(a) (1)
Accounts receivable turnover is a liquidity measure of accounts receivable in times, which is calculated by dividing the net credit sales by the average amount of net accounts receivables. In other words, it indicates the number of times the average amount of net accounts receivables collected during a particular period.

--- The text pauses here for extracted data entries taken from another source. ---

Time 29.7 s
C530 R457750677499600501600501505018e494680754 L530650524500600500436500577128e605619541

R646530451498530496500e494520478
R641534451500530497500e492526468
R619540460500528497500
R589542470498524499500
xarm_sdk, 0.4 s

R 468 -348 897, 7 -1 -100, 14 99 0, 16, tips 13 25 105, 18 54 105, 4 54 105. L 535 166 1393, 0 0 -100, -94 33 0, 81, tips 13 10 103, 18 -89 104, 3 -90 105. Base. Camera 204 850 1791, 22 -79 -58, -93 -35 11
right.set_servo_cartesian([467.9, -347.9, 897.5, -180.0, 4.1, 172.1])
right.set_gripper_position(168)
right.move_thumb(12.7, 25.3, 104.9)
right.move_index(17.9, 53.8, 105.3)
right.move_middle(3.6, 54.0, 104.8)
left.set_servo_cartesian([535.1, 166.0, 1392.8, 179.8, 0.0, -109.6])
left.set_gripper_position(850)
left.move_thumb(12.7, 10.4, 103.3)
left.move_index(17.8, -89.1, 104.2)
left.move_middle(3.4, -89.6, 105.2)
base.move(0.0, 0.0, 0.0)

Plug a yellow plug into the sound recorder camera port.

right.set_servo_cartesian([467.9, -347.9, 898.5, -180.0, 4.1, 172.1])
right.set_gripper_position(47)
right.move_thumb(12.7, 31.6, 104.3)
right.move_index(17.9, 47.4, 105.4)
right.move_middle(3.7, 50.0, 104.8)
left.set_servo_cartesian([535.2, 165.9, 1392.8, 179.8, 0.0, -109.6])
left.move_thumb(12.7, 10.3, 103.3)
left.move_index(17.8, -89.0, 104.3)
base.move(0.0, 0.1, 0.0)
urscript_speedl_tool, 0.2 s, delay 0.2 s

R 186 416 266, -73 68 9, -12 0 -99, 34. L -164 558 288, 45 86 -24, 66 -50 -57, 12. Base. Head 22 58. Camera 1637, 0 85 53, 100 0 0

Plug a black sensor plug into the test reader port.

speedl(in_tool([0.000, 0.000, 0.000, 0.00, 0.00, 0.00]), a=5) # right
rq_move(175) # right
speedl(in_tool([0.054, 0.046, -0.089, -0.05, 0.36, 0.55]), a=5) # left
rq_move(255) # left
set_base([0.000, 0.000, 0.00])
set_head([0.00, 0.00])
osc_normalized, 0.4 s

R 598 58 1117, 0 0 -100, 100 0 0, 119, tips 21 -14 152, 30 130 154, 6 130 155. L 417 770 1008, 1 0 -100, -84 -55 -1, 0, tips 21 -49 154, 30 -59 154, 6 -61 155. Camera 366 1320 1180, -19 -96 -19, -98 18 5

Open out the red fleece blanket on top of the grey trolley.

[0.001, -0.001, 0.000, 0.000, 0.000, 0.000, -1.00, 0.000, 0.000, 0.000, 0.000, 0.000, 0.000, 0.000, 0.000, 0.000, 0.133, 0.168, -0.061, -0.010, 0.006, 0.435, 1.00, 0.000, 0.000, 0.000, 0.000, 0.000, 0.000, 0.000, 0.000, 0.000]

Average collection period:
Average collection period indicates the number of days taken by a business to collect its outstanding amount of accounts receivable on an average.
To calculate: The accounts receivable turnover of Incorporation A and Incorporation WM for 2015.
(2)
To calculate: The average collection period of Incorporation A and Incorporation WM for 2015.
(b)
To conclude: The Efficiency of management in handling accounts receivable.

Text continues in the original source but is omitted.